すごいやアメイジング! プロのタイピストのようですね」

「80単語毎分WPMくらいだ。大したことはないよ。それより、これを返事として差出人へ届けてくれ」

「かしこまりました」

 便箋を畳んで封筒に入れ、副事務長アシスタント・パーサーへ渡す。上書きはないが、手渡ししてくれるだろうから問題ないはずだ。いったん船室キャビンへ戻り、寝ていたエレインを叩き起こしてダイニングへ昼食に行く。グレイス&ルーシーとまた一緒の席になった。彼女たちも予定どおりホテルを見に行ったのだが、ミッチェル夫妻は見かけなかったそうだ。俺が一瞬だけ見かけたと言うと、グレイスは盛んに羨ましがっていた。

「グレイスはミッチェル夫妻を探してずっと歩き回ってるんですもの。一緒にいると疲れちゃいましたよ」

「だって、とても面白い構造のホテルだったんですもの。ミステリーに向いてるとか、そういうのを抜きにしても興味深い建物だったと思いません?」

「うん、そうだな、形としては海賊の砦を連想させるよ。いかにも隠れ家的な感じだな。もっとも、あんなに白くて目立つ隠れ家はないと思うけど」

 グレイスが我が意を得たりとばかりに頷く。しかしその後は、クリスティーの『白昼の悪魔』に出てくるホテルはあんな感じだったのではないか、などとやはりミステリー的趣味の方へ話が流れ始めた。

 エレインは話に全く乗ってこないが、行けばマルガリータを一杯無料で飲ませてもらえたと言うと、そっちの方を羨ましがっていた。浅ましい奴だ。午前中は何をしていたのか訊いてみたが、朝寝した後、カジノに行って遊んでいたと言う。そんなに金を持って来ているはずはないと思っていたのだが、スロット・マシーンで5ドルすった後、クリスティンと一緒にルーレットを見ていただけだと。クリスティンに金を借りたとか言い出したらどうしようかと思ってひやひやした。それから船室キャビンに戻って昼寝していたらしい。寝てばかりだ。

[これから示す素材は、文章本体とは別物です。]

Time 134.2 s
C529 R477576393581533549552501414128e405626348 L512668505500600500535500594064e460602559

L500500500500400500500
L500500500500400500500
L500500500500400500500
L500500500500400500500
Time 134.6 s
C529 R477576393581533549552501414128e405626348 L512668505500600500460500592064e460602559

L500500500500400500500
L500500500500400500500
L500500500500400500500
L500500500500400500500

 食事が終わりかけになって、これから何をするかという話になったが、3時から船長キャプテン主催の2回目のカクテル・パーティーがあり、グレイス&ルーシーは参加するとのこと。エレインも参加したいと言った。俺はアルコールが苦手なので断った。今夜は2回目のフォーマル・ディナーだから、またワインが出るし、そんなに飲んでばかりいられない、と言っておいたが、実は3時から別の約束がある。

 その3時に、ナイツブリッジ・スイートの呼び鈴ベルを鳴らす。昼食の代わりに、ティー・パーティーに誘ってくれというメッセージを返したのだ。間髪を入れず、ドアが開かれた。まるでドアの前で待っていたかのようだ。そしてそこに立っていたのはマルーシャだった。襟元と袖に、派手な花柄の刺繍が施された白いブラウスを着ている。そして細かい刺繍がちりばめられたワイン・レッドのタイト・スカート。普通の部屋着ではないだろう。客を迎えるための、いわば準正装だ。民族衣装をアレンジしたのではないかと思われるが、よく判らない。

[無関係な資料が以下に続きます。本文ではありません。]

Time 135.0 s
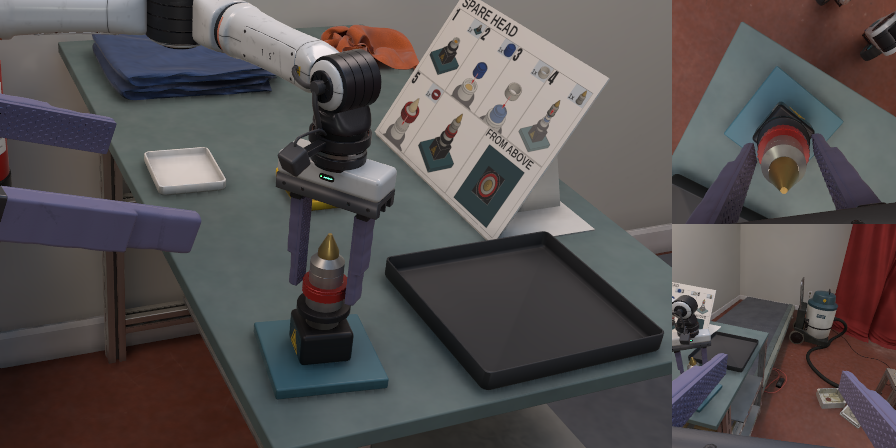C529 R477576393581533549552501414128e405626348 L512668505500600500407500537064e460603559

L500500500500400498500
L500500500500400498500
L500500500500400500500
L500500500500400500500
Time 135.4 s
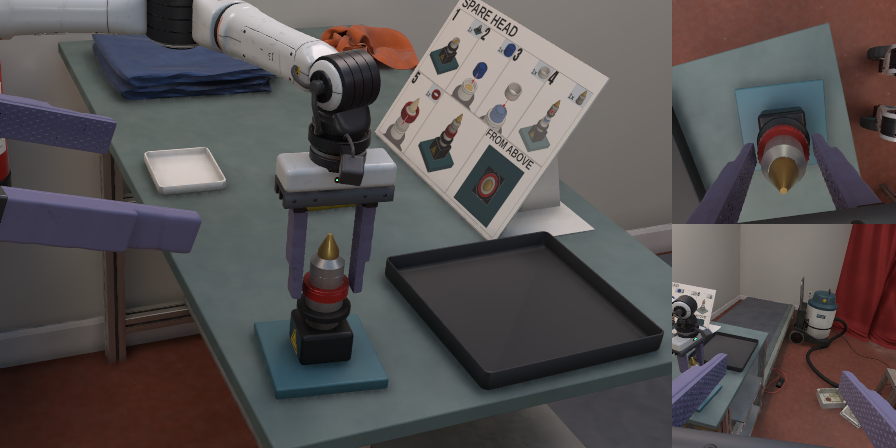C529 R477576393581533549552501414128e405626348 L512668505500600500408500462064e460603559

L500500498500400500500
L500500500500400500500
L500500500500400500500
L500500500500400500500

 俺も一応、ホワイト・シャツに黒のスラックスを穿いてきていたので、何とか釣り合っているだろう。後でフォーマル・タイムになるので、そのついでに着替えてきたのだが、普段着で来なくてよかったと心底思った。

「どうぞ」

 笑顔ではなく、さりとて冷たい感じでもない、感情不明の表情だ。本当に歓迎されているのか不安になる。中へ入るとティーラがソファーのところに立っていた。マルーシャとよく似たデザインの、緑を基調にした服を着ている。スカートはフレアだった。そのティーラをマルーシャが呼び、二人が並んで俺の前に立つ。この時だけ、マルーシャの表情が若干柔和になった。ティーラの方は少し落ち着きのない表情をしている。

「今朝は……」

 マルーシャが言った。昨日の朝の冷静な表情とも違うし、その前の夜の歌手としての表情でもない。彼女はいくつ表情を持っているのか。もちろん、今見せているこの表情が本来のものであるかどうかも判らない。

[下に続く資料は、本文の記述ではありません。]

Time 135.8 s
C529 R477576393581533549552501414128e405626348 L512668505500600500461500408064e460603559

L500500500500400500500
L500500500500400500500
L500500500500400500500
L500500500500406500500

「妹を窮地から救って頂いて、ありがとうございました。改めてお礼を申し上げます。ささやかなお礼ではありますが、ティー・タイムをお楽しみ下さい」

 そんなに改まって優雅にお礼の言葉を述べられても困惑する。それに、ティーラを“窮地”に陥れたのは実は俺ではないかという気がするので、逆にそのことを責められても文句は言えないと思うのだが。

「ティーラ、あなたからもお礼を」

「あ、はい、あの……ご親切にして頂いて、本当に感謝しています。このことは、一生忘れません」

 感謝グレイトフルと来たか。しかも一生忘れないって、君のタイム・リミットは土曜日までなんだけど。

「いや、そこまで感謝されるほどのことでもない」

「慎み深い方でらっしゃるのね。どうぞ、おかけになって」

 調子が狂うなあ。いくら妹を助けたからって、君と俺はライヴァルなんだから、もう少し緊張感があってもいいと思うのだが。しかし、せっかくの親切を撥ねつけることもしたくないので、おとなしくソファーに座る。